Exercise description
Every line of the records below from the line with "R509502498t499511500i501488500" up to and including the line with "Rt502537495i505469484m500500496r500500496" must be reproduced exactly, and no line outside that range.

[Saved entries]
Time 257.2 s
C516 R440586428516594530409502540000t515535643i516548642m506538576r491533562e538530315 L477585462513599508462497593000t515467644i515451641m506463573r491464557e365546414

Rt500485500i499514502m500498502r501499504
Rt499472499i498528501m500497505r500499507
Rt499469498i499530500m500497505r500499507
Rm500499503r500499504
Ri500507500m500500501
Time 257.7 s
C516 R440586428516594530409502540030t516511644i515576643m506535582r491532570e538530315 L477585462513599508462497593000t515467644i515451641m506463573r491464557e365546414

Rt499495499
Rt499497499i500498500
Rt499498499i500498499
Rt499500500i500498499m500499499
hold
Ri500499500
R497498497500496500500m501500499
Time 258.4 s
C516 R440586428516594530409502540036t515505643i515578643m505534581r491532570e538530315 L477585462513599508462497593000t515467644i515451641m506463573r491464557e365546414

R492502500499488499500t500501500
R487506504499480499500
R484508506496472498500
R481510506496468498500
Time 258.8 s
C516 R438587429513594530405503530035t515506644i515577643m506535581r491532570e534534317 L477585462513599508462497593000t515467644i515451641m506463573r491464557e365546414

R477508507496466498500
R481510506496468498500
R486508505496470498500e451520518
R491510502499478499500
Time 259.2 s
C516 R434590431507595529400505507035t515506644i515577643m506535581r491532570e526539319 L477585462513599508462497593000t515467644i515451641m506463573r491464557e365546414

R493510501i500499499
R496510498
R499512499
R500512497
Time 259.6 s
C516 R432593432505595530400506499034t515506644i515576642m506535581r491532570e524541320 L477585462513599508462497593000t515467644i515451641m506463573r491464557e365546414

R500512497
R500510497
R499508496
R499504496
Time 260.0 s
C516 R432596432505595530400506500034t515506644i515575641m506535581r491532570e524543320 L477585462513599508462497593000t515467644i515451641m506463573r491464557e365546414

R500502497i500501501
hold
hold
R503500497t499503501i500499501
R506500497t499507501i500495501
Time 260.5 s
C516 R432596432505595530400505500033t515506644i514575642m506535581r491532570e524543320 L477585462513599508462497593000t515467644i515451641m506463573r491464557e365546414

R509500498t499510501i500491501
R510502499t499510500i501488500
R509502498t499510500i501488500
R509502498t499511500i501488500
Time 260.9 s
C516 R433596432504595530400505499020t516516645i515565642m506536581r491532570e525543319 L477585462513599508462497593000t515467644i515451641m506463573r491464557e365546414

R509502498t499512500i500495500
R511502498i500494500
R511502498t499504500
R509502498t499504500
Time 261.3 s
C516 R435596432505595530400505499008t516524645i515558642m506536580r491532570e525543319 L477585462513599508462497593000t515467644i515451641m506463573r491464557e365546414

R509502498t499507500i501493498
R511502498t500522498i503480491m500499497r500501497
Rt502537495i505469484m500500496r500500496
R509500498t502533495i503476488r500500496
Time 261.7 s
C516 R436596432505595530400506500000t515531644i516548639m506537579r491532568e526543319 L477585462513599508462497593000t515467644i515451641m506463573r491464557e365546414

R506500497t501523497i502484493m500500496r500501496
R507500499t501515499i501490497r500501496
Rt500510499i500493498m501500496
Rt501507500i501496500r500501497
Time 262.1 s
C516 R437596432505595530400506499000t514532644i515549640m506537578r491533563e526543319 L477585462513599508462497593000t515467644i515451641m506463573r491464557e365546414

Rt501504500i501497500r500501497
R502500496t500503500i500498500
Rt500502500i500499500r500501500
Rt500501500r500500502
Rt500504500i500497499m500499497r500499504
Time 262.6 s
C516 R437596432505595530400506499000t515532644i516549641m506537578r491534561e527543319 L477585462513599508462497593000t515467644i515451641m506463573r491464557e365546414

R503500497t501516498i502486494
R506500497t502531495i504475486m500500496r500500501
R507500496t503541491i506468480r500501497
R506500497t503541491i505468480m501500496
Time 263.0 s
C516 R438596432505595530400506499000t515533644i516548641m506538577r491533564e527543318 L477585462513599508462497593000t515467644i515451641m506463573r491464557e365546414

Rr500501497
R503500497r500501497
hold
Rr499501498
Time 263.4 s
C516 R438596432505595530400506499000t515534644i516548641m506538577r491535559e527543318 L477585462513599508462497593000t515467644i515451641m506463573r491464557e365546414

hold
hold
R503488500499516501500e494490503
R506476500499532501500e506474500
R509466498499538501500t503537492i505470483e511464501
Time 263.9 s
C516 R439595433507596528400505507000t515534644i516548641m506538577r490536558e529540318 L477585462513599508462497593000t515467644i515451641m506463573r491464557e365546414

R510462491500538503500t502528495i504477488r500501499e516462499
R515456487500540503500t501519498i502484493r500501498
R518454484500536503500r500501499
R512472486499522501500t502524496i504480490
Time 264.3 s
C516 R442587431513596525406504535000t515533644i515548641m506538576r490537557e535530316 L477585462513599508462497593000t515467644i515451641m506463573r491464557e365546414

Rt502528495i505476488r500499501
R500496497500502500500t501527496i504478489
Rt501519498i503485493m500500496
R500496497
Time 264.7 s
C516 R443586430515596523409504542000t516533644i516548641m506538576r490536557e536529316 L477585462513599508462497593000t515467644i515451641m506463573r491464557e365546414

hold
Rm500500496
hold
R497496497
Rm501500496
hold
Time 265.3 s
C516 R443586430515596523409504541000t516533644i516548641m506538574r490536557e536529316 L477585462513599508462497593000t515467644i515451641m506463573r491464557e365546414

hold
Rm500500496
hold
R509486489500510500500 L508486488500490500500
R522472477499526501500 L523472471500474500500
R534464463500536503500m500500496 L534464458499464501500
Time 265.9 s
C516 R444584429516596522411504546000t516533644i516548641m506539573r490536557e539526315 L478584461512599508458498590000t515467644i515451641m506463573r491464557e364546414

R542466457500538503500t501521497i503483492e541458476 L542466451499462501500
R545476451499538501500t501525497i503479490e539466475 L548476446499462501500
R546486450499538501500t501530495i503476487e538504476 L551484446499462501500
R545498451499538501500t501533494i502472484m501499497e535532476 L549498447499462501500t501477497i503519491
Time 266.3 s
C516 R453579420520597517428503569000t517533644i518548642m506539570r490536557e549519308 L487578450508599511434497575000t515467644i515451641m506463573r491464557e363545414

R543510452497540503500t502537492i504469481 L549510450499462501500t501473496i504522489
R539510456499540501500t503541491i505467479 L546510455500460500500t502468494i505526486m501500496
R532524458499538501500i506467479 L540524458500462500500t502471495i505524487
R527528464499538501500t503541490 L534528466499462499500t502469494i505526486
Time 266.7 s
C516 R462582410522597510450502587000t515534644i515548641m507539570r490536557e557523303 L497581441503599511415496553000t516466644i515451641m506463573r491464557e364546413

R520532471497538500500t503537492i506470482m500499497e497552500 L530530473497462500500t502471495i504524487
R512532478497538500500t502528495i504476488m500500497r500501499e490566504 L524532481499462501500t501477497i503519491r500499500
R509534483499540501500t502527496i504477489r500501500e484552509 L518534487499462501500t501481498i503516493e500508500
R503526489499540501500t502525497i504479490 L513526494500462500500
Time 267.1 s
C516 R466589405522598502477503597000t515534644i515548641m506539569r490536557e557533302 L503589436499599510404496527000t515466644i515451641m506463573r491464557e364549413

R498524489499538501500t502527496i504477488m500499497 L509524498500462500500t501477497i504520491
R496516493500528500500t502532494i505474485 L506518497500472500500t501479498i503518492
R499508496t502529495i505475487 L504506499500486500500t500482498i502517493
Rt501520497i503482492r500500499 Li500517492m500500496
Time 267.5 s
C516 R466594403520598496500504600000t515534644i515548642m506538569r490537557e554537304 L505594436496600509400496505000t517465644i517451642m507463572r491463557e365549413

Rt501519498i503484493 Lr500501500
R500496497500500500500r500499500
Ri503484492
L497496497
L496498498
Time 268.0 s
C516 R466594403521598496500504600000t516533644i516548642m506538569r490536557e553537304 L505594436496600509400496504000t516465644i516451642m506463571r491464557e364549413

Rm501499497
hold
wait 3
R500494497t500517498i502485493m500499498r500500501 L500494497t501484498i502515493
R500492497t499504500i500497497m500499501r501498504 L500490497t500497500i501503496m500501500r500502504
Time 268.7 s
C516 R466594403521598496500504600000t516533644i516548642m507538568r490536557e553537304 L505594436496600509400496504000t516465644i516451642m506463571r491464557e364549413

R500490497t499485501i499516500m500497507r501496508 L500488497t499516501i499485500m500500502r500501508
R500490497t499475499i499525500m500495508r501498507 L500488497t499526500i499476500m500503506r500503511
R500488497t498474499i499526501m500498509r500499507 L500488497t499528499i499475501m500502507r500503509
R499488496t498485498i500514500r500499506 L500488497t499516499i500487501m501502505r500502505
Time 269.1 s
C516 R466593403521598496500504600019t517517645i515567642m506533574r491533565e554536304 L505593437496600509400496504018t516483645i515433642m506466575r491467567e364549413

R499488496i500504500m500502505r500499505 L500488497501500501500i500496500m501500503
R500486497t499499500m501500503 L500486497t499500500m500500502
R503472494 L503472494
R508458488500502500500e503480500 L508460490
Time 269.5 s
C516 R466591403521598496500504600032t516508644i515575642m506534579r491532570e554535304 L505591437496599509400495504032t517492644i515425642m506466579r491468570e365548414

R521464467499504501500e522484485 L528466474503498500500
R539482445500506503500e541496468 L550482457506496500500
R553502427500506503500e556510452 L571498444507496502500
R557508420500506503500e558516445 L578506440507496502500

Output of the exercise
R509502498t499511500i501488500
Time 260.9 s
C516 R433596432504595530400505499020t516516645i515565642m506536581r491532570e525543319 L477585462513599508462497593000t515467644i515451641m506463573r491464557e365546414

R509502498t499512500i500495500
R511502498i500494500
R511502498t499504500
R509502498t499504500
Time 261.3 s
C516 R435596432505595530400505499008t516524645i515558642m506536580r491532570e525543319 L477585462513599508462497593000t515467644i515451641m506463573r491464557e365546414

R509502498t499507500i501493498
R511502498t500522498i503480491m500499497r500501497
Rt502537495i505469484m500500496r500500496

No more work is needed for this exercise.